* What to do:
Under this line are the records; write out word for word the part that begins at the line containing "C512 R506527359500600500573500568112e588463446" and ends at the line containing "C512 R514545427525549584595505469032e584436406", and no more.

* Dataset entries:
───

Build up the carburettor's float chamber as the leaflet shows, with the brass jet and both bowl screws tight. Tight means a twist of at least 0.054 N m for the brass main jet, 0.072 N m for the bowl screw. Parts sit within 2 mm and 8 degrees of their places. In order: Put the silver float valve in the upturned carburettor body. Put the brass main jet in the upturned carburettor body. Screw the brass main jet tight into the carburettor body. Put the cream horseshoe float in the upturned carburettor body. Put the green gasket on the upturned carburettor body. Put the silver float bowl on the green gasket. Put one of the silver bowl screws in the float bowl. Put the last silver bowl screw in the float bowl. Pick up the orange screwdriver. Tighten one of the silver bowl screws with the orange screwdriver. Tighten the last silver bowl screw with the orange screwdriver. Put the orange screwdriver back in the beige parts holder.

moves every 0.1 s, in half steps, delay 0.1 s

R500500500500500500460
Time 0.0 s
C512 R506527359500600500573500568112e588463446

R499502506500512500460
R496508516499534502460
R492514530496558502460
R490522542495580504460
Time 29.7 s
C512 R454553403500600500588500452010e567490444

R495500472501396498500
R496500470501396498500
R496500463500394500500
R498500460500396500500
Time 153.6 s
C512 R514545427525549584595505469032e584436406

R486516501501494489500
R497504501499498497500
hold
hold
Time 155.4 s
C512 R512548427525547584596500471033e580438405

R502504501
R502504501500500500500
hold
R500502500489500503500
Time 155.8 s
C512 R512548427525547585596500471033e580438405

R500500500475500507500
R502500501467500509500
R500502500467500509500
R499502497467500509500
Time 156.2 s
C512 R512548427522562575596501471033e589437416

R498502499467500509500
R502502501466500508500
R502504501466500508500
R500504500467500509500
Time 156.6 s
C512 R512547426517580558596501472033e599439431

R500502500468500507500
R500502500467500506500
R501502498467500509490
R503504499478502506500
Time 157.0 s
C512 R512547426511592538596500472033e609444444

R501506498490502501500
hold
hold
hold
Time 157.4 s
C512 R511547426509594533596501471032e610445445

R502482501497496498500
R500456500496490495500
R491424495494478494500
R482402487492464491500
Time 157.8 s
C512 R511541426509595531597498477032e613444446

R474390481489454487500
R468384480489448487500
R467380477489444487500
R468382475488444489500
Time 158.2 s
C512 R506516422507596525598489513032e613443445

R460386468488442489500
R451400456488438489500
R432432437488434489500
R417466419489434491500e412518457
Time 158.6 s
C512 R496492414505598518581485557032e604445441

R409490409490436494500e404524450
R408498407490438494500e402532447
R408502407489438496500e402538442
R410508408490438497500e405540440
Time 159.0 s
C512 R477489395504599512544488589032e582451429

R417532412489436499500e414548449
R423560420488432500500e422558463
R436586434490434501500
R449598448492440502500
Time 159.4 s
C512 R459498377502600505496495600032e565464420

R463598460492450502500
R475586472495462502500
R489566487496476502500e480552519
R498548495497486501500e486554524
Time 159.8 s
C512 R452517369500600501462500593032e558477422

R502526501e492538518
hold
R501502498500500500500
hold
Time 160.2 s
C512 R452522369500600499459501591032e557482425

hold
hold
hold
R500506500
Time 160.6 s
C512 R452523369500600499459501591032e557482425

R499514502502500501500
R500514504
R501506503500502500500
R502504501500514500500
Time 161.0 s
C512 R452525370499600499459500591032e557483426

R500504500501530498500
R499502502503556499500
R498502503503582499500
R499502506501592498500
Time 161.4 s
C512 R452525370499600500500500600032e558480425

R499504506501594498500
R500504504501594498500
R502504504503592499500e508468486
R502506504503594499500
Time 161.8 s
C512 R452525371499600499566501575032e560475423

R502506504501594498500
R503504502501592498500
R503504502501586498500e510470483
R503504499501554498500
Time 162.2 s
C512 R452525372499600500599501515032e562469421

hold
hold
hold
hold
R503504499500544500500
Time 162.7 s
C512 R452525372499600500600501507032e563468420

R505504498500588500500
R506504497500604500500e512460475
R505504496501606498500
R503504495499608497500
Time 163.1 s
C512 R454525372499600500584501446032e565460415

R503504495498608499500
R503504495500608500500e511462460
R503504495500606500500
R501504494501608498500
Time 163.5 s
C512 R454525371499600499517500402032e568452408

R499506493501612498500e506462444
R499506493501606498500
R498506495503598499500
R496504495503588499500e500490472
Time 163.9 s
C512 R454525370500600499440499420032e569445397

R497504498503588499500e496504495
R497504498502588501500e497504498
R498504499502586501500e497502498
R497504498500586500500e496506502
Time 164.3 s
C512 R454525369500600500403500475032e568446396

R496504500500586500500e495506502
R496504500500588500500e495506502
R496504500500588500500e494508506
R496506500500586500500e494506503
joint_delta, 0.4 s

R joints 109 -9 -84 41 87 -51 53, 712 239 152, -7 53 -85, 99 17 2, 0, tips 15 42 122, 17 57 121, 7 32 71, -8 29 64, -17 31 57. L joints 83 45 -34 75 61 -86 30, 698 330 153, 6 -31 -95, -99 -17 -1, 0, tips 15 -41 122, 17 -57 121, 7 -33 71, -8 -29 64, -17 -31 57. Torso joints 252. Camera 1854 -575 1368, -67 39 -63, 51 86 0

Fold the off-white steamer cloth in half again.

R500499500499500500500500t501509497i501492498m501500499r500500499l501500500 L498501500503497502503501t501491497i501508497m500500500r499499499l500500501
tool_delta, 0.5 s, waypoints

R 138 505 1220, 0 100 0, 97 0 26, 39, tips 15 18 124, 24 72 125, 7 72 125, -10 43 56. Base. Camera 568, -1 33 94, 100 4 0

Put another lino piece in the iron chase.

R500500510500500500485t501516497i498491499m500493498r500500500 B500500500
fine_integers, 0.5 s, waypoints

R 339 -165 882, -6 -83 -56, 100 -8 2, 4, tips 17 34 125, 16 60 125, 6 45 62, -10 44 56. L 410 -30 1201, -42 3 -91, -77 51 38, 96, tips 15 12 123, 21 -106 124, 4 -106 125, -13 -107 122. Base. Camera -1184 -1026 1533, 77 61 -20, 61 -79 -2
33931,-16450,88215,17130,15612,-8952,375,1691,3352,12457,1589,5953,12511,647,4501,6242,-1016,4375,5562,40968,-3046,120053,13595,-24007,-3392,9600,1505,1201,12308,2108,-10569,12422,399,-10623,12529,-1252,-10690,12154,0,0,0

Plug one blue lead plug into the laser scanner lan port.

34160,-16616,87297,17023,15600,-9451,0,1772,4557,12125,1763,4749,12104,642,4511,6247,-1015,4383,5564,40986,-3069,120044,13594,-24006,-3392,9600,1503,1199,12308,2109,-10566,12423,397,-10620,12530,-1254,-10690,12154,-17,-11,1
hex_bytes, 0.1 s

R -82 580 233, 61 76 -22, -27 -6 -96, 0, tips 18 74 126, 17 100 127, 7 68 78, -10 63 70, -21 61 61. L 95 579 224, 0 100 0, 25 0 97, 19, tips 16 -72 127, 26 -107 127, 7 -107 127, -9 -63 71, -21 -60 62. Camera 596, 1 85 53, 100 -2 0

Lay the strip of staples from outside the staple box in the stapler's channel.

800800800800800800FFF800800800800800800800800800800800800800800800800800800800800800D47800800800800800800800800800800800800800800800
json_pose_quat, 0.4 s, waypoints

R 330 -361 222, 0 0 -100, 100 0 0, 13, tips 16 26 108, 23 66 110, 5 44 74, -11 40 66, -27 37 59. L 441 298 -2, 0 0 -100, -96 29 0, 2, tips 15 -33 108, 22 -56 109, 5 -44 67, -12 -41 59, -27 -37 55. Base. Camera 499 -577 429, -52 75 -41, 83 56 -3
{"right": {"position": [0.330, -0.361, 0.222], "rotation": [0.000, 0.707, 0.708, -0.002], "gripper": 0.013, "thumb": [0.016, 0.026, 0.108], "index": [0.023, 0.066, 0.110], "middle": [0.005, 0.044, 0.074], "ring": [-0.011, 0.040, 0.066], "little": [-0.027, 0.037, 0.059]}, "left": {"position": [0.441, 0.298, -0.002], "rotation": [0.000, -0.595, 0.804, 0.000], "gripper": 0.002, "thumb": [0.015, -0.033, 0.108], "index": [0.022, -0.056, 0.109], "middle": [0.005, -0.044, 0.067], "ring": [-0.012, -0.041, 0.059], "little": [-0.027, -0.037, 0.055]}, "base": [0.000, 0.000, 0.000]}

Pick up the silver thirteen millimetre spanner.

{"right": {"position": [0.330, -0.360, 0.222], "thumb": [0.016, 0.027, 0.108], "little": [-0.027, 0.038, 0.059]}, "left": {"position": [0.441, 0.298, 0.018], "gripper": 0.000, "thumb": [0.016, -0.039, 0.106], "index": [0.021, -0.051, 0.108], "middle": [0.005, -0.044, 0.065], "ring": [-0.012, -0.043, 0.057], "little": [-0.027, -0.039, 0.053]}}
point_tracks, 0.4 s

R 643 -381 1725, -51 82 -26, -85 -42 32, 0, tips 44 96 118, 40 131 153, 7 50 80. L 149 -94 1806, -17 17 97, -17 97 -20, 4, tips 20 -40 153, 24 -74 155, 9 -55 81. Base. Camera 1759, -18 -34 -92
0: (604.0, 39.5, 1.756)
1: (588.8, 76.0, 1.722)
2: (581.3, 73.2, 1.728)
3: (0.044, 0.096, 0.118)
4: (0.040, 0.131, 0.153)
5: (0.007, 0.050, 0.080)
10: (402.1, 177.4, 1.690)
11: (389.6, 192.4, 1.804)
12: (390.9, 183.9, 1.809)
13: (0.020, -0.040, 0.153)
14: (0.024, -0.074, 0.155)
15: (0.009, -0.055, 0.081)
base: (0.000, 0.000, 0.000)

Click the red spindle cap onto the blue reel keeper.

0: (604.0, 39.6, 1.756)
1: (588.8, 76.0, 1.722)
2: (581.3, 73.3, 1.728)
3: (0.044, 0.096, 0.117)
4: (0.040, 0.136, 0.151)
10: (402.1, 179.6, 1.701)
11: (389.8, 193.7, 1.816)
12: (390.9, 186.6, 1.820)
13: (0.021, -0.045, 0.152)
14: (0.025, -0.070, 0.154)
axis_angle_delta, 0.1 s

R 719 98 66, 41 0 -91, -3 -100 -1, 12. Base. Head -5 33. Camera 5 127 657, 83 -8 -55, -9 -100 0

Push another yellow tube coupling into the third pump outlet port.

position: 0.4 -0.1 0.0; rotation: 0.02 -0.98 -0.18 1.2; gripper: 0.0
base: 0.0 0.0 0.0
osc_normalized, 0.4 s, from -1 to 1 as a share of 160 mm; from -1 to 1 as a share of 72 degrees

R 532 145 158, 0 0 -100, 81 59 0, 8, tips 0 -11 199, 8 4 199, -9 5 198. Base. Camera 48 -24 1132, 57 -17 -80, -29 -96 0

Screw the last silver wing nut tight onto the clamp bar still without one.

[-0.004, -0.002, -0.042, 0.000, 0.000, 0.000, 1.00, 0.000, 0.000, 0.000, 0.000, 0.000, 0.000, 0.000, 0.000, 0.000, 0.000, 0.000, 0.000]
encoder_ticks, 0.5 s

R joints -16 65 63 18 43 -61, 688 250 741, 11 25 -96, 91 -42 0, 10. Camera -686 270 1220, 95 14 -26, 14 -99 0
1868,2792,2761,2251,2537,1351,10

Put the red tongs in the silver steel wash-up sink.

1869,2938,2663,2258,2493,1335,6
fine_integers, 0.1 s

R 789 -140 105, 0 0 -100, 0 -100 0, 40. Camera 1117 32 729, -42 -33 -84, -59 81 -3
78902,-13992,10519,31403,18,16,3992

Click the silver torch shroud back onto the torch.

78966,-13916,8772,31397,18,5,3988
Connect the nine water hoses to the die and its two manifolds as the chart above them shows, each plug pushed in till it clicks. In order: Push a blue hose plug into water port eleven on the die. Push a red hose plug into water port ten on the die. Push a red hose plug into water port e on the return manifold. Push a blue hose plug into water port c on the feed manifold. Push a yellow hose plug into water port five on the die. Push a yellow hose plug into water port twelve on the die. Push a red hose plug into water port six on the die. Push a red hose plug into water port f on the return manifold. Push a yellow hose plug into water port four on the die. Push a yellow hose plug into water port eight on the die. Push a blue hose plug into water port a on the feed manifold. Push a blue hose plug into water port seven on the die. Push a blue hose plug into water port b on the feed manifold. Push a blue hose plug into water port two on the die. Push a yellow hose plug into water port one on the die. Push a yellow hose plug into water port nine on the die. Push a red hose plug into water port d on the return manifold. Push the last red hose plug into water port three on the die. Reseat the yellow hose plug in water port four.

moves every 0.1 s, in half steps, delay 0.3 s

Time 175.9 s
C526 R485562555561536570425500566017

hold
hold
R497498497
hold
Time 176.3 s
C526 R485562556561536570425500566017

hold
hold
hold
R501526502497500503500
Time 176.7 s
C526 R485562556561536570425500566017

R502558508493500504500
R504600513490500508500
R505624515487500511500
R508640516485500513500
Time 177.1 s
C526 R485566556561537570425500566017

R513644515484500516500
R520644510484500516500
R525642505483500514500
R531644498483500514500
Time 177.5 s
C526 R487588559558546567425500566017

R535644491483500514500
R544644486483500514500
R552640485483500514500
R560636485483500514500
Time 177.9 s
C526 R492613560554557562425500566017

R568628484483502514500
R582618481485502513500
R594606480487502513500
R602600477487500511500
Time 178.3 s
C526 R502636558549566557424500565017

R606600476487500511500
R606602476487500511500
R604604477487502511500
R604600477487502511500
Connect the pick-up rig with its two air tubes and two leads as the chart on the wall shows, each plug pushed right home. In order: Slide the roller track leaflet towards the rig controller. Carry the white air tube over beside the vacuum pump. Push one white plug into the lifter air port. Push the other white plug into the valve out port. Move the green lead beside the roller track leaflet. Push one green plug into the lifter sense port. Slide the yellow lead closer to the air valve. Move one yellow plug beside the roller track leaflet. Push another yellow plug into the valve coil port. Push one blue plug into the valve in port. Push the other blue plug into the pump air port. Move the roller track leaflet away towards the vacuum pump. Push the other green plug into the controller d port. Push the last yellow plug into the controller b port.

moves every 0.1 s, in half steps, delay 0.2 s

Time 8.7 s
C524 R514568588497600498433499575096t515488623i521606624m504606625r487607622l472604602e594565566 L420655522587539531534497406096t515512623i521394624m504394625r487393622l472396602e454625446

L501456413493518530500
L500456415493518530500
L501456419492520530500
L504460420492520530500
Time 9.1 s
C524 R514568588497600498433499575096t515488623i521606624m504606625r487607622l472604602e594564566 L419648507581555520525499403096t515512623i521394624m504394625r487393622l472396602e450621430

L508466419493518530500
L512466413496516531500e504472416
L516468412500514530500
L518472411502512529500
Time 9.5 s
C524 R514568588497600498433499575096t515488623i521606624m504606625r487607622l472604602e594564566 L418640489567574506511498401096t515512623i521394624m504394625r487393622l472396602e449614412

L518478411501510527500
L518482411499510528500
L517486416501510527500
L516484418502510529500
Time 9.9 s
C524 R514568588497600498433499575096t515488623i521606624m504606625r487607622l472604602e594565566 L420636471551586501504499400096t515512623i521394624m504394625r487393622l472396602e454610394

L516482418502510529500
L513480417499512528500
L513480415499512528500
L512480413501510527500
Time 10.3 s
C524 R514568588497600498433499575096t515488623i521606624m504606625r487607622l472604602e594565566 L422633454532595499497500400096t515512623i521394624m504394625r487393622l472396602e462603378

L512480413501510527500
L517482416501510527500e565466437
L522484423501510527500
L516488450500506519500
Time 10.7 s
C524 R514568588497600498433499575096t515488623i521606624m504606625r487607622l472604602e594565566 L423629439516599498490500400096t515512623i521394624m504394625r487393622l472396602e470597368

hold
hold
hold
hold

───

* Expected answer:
C512 R506527359500600500573500568112e588463446

R499502506500512500460
R496508516499534502460
R492514530496558502460
R490522542495580504460
Time 29.7 s
C512 R454553403500600500588500452010e567490444

R495500472501396498500
R496500470501396498500
R496500463500394500500
R498500460500396500500
Time 153.6 s
C512 R514545427525549584595505469032e584436406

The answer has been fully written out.